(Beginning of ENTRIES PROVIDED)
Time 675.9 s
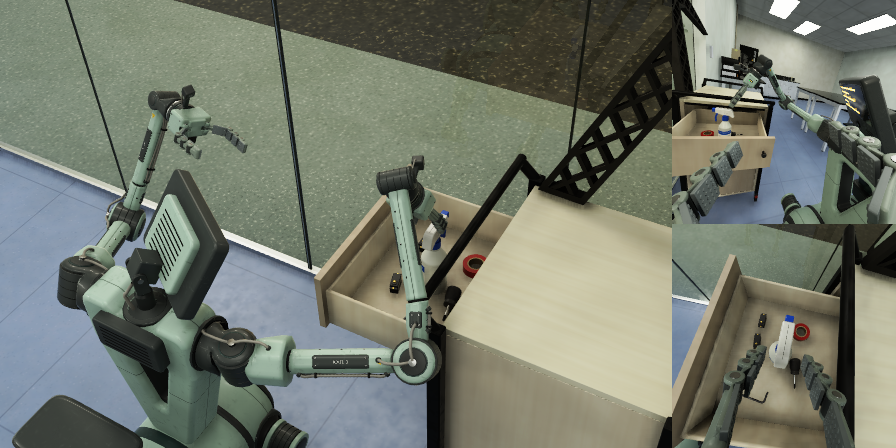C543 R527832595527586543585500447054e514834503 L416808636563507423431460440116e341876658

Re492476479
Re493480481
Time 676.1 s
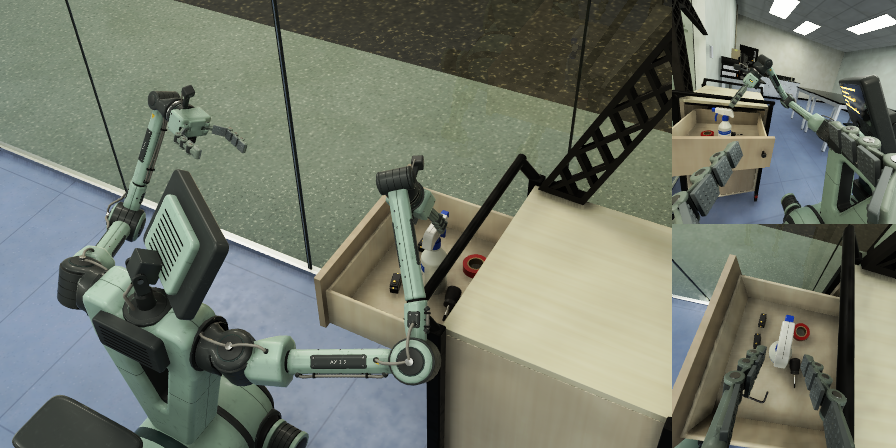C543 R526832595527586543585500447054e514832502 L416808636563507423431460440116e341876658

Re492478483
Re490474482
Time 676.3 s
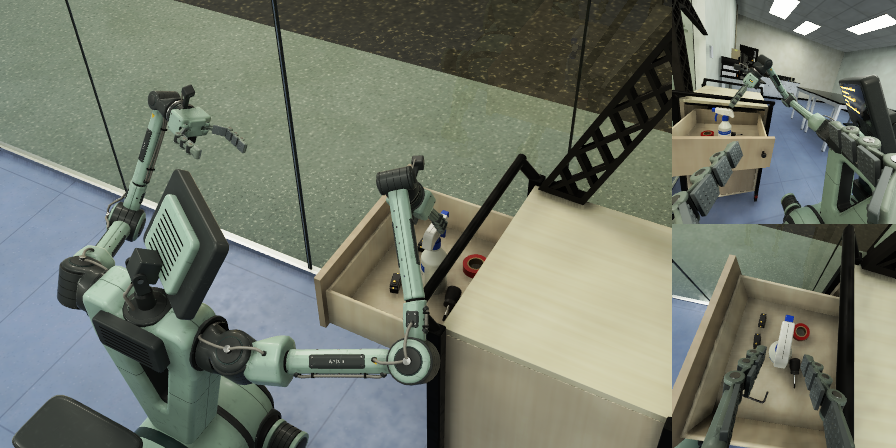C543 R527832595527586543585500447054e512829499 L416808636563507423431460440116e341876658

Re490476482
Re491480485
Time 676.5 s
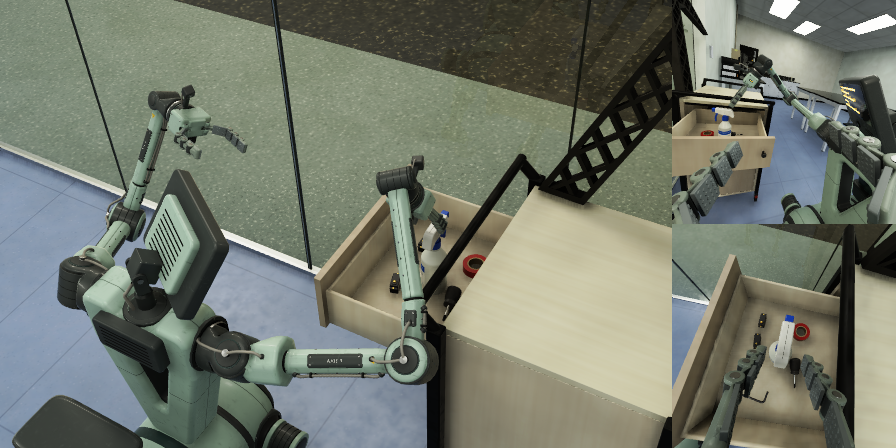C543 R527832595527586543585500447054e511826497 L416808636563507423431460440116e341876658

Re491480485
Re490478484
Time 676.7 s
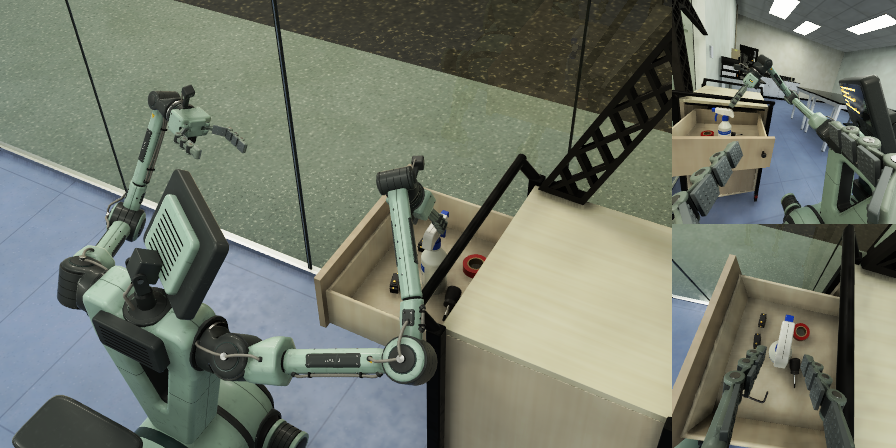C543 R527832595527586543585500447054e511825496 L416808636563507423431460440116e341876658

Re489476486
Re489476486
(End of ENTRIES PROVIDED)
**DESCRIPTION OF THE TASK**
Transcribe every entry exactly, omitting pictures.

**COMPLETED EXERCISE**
Time 675.9 s
C543 R527832595527586543585500447054e514834503 L416808636563507423431460440116e341876658

Re492476479
Re493480481
Time 676.1 s
C543 R526832595527586543585500447054e514832502 L416808636563507423431460440116e341876658

Re492478483
Re490474482
Time 676.3 s
C543 R527832595527586543585500447054e512829499 L416808636563507423431460440116e341876658

Re490476482
Re491480485
Time 676.5 s
C543 R527832595527586543585500447054e511826497 L416808636563507423431460440116e341876658

Re491480485
Re490478484
Time 676.7 s
C543 R527832595527586543585500447054e511825496 L416808636563507423431460440116e341876658

Re489476486
Re489476486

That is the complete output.